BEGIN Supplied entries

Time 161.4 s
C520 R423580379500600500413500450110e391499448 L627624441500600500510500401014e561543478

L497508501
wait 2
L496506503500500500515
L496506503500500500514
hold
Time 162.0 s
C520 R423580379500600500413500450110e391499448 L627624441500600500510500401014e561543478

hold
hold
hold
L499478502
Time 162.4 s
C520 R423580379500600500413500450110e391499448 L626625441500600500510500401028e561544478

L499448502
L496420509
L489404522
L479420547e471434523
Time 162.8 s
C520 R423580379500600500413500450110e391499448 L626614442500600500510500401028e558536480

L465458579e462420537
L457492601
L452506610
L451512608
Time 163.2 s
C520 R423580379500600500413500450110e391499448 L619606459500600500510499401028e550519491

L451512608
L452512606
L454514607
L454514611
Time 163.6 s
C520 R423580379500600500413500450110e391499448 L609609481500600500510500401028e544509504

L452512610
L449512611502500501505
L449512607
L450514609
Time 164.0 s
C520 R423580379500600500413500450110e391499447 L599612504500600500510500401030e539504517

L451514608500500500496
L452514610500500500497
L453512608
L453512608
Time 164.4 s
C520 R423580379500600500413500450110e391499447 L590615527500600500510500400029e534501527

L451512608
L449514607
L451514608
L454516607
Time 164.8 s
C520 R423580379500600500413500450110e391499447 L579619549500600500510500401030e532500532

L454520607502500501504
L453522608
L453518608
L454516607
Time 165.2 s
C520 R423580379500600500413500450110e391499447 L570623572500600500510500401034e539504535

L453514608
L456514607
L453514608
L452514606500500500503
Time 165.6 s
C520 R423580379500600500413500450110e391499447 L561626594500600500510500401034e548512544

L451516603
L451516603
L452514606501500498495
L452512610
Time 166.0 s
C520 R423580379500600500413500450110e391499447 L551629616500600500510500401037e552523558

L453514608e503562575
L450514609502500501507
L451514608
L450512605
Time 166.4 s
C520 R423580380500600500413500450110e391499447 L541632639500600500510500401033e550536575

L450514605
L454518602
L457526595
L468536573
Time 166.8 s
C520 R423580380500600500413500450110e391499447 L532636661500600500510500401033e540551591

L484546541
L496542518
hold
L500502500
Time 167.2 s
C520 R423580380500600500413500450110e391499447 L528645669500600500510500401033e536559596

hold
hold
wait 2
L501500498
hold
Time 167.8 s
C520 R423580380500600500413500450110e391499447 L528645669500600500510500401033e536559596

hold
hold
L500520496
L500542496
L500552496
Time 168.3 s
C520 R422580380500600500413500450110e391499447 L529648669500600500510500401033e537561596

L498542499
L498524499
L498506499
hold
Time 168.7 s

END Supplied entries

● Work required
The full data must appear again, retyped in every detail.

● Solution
Time 161.4 s
C520 R423580379500600500413500450110e391499448 L627624441500600500510500401014e561543478

L497508501
wait 2
L496506503500500500515
L496506503500500500514
hold
Time 162.0 s
C520 R423580379500600500413500450110e391499448 L627624441500600500510500401014e561543478

hold
hold
hold
L499478502
Time 162.4 s
C520 R423580379500600500413500450110e391499448 L626625441500600500510500401028e561544478

L499448502
L496420509
L489404522
L479420547e471434523
Time 162.8 s
C520 R423580379500600500413500450110e391499448 L626614442500600500510500401028e558536480

L465458579e462420537
L457492601
L452506610
L451512608
Time 163.2 s
C520 R423580379500600500413500450110e391499448 L619606459500600500510499401028e550519491

L451512608
L452512606
L454514607
L454514611
Time 163.6 s
C520 R423580379500600500413500450110e391499448 L609609481500600500510500401028e544509504

L452512610
L449512611502500501505
L449512607
L450514609
Time 164.0 s
C520 R423580379500600500413500450110e391499447 L599612504500600500510500401030e539504517

L451514608500500500496
L452514610500500500497
L453512608
L453512608
Time 164.4 s
C520 R423580379500600500413500450110e391499447 L590615527500600500510500400029e534501527

L451512608
L449514607
L451514608
L454516607
Time 164.8 s
C520 R423580379500600500413500450110e391499447 L579619549500600500510500401030e532500532

L454520607502500501504
L453522608
L453518608
L454516607
Time 165.2 s
C520 R423580379500600500413500450110e391499447 L570623572500600500510500401034e539504535

L453514608
L456514607
L453514608
L452514606500500500503
Time 165.6 s
C520 R423580379500600500413500450110e391499447 L561626594500600500510500401034e548512544

L451516603
L451516603
L452514606501500498495
L452512610
Time 166.0 s
C520 R423580379500600500413500450110e391499447 L551629616500600500510500401037e552523558

L453514608e503562575
L450514609502500501507
L451514608
L450512605
Time 166.4 s
C520 R423580380500600500413500450110e391499447 L541632639500600500510500401033e550536575

L450514605
L454518602
L457526595
L468536573
Time 166.8 s
C520 R423580380500600500413500450110e391499447 L532636661500600500510500401033e540551591

L484546541
L496542518
hold
L500502500
Time 167.2 s
C520 R423580380500600500413500450110e391499447 L528645669500600500510500401033e536559596

hold
hold
wait 2
L501500498
hold
Time 167.8 s
C520 R423580380500600500413500450110e391499447 L528645669500600500510500401033e536559596

hold
hold
L500520496
L500542496
L500552496
Time 168.3 s
C520 R422580380500600500413500450110e391499447 L529648669500600500510500401033e537561596

L498542499
L498524499
L498506499
hold
Time 168.7 s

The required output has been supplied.